Matrine displayed antiviral activity in porcine alveolar macrophages co-infected by porcine reproductive and respiratory syndrome virus and porcine circovirus type 2

The co-infection of porcine reproductive respiratory syndrome virus (PRRSV) and porcine circovirus type 2 (PCV2) is quite common in clinical settings and no effective treatment to the co-infection is available. In this study, we established the porcine alveolar macrophages (PAM) cells model co-infected with PRRSV/PCV2 with modification in vitro, and investigated the antiviral activity of Matrine on this cell model and further evaluated the effect of Matrine on virus-induced TLR3,4/NF-kappa B/TNF-alpha pathway.
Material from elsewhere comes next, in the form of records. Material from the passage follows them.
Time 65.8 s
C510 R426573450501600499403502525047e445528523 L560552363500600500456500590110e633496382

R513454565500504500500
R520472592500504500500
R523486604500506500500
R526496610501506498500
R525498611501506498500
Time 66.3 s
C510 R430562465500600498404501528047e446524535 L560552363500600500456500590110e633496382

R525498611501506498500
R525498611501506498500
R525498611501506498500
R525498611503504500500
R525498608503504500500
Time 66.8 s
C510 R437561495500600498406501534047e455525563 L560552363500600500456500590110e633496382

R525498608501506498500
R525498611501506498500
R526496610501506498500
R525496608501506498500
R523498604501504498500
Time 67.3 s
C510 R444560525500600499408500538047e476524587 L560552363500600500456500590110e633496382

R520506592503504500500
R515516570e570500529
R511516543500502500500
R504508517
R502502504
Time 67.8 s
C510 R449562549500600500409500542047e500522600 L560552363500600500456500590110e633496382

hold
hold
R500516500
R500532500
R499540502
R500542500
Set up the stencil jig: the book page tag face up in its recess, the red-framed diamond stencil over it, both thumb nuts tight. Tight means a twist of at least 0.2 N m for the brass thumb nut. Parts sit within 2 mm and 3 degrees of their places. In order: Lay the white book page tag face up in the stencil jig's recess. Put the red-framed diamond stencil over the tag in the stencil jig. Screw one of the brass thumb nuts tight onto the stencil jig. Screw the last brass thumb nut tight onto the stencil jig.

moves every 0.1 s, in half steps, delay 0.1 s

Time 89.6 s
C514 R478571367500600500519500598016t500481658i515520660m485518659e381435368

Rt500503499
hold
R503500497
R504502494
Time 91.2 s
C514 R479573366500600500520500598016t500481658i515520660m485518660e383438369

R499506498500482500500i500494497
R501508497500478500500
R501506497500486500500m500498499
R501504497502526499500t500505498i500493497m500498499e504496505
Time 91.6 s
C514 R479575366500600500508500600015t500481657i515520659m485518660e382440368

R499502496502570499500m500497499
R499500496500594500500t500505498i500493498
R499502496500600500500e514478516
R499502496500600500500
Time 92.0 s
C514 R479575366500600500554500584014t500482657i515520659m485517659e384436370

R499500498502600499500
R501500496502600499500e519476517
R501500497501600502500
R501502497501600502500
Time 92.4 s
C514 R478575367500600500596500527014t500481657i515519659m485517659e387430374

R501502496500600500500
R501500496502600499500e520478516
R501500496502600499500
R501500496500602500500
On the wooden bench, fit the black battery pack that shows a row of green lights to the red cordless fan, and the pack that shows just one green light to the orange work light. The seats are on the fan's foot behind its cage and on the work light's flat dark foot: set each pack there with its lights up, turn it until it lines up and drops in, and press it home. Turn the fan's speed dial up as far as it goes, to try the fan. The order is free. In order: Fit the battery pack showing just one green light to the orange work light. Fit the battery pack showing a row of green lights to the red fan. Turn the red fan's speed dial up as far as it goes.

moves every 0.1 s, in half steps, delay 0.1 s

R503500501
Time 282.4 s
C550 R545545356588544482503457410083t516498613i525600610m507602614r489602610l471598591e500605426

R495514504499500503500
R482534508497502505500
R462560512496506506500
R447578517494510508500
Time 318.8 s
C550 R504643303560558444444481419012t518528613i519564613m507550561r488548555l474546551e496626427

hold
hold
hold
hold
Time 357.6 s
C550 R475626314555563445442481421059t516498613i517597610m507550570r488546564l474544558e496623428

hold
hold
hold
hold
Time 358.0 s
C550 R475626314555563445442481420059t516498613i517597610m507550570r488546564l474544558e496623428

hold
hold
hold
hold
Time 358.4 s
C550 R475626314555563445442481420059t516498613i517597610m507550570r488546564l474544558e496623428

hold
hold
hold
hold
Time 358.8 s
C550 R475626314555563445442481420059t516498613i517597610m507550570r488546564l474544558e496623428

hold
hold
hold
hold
The results demonstrated PAM cells inoculated with PRRSV followed by PCV2 2 h later enhanced PRRSV and PCV2 replications. Matrine treatment suppressed both PRRSV and PCV2 infection at 12 h post infection. Furthermore, PRRSV/PCV2 co-infection induced I kappa B alpha degradation and phosphorylation as well as the translocation of NF-kappa B from the cytoplasm to the nucleus indicating that PRRSV/PCV2 co-infection induced NF-kappa B activation. Matrine treatment significantly down-regulated the expression of TLR3, TLR4 and TNF-alpha although it, to some extent, suppressed p-I kappa B alpha expression, suggesting that TLR3,4/NF-kappa B/TNF-alpha pathway play an important role of Matrine in combating PRRSV/PCV2 co-infection. It is concluded that Matrine possesses activity against PRRSV/PCV2 co-infection in vitro and suppression of the TLR3,4/NF-kappa B/TNF-alpha pathway as an important underlying molecular mechanism. These findings warrant Matrine to be further explored for its antiviral activity in clinical settings.